FITCuba 2019: Una feria donde Excelencias le lleva a las alturas

Globo Excelencias

La magia de los vuelos en globos aerostáticos históricamente ha seducido a millones de personas en el planeta. Sin embargo, en Cuba, este entretenimiento está condicionado por el recuerdo de un toldero habanero llamado Matías Pérez de hace más de 160 años.

Desde 2018, la empresa española WTB (Windtrotters Balloons), el Grupo Excelencias, la agencia Ecotur y el Club de la Aviación han hecho posible la realización de esos viajes en la isla, que ahora se ha convertido en una extraordinaria aventura.

En FITCuba 2019, nuevamente, Excelencias aspira a borrar los malos recuerdos asociados a Matías Pérez.

Ahí inicia esta experiencia en Cuba. ¿Cuál es nuestra oferta? Un viaje en globo con las vistas más épicas de la bahía habanera, adornado por el encanto histórico de la fortaleza de San Carlos de La Cabaña.

La actividad dura alrededor de una hora. La velocidad no excede los 20 km/h. ¿Lo mejor? Que se ha vivido algo diferente, el viajero percibe el paisaje desde una perspectiva y llega a donde pocos han llegado.

PARA ENTENDER LA HISTORIA

Lejos estuvo el célebre Matías Pérez de ser el primero en volar por los cielos de Cuba montado en un globo aerostático. Antes que él unos cuantos se remontaron en busca de las nubes y con mejor suerte.

En Cuba los globos aerostáticos comenzaron a ser conocidos en 1796. Todo indica que el primer aeronauta en esta tierra fue el francés Eugenio Robertson. El 19 de marzo de 1829 se elevó desde la Plaza de Armas de La Habana y cayó en un potrero cerca de Nazareno.

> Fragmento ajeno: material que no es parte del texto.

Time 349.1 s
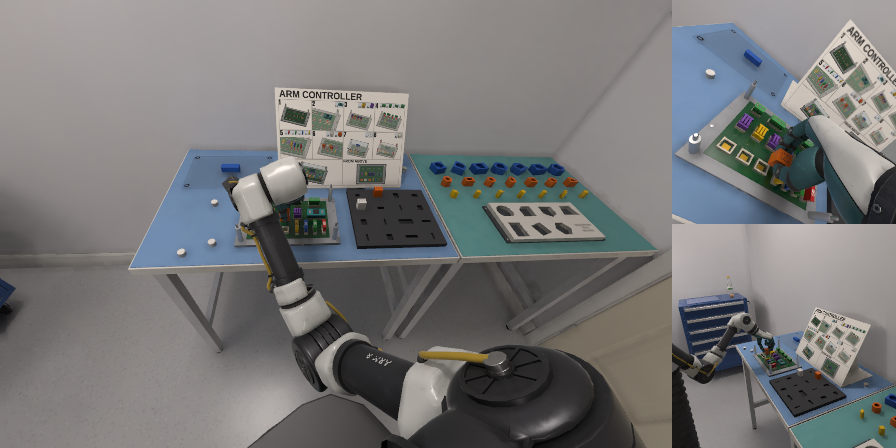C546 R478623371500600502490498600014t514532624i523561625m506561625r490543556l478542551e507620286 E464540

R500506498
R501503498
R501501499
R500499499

En 1830 lo hicieron Virginia Marotte, proveniente de Nueva Orleans, y el galo Adolfo Theodore, quien realizó tres subidas. Le siguió el cubano José Domingo Blinó con dos (1831 y 1833). Después vendrían, entre 1842 y 1856: Hugo Parker, William Paullin, Victor Verdalle y Boudrias de Morat. Eugene Godard destacó por realizar con éxitos varias ascensiones

Sin embargo, solo el llamado Rey de los Toldos, portugués de nacimiento, pero ya aplatanado en la Isla, no logró sobrevivir.

Este apasionado y estudioso de la aeronáutica, que compró en 1 200 duros un globo al famoso piloto galo Eugene Godard, llamado La Villa de París, realizó una primera prueba el 12 de junio de 1856, y en la mañana del 29 repitió el ascenso para nunca más volver.